Philip Ball, over at the Homunculus blog, has a nice post on the value of diversity in human groups. Well worth reading. 
 
Having a team composed of people who have a track record of all taking the same approach to getting the job done can be a less successful strategy than having a team composed of more diverse individuals. Basically, diversity trumps ability; and research exists to show this. As I mentioned the last time I wrote about this:
I know from my own experience that the most exhillarating (as well as at times, the most frustrating) team I ever worked with was one that, by design, was set up to be as diverse as possible.
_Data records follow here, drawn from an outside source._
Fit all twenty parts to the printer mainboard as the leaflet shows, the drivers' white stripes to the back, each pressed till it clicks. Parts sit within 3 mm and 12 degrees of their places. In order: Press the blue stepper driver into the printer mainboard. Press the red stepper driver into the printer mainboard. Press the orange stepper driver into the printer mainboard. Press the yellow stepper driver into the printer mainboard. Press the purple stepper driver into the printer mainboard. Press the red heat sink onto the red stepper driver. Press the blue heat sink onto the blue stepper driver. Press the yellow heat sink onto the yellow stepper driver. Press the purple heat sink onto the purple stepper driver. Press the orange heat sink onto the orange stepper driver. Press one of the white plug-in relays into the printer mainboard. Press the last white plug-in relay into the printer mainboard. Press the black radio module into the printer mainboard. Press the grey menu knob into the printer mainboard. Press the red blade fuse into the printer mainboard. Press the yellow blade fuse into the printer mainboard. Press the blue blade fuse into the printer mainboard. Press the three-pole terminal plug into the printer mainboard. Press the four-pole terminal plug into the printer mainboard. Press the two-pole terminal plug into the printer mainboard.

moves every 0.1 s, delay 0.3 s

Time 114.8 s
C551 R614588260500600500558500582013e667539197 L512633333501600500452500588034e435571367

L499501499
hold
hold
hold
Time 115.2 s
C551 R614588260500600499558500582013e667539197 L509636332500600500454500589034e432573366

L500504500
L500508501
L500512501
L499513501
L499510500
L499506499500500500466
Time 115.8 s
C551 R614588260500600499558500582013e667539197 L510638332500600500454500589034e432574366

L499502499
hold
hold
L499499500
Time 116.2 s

When we learned how to manage our diversity, we were extremely productive, and came up with great results.
As Ball says:
Encouraging diversity is not then about being liberal or tolerant (although it tends to require both) but about being rational. 
Or as we put it to our employers: you shouldn’t support diversity in the workplace because it’s about being liberal or tolerant, but because it makes good business sense…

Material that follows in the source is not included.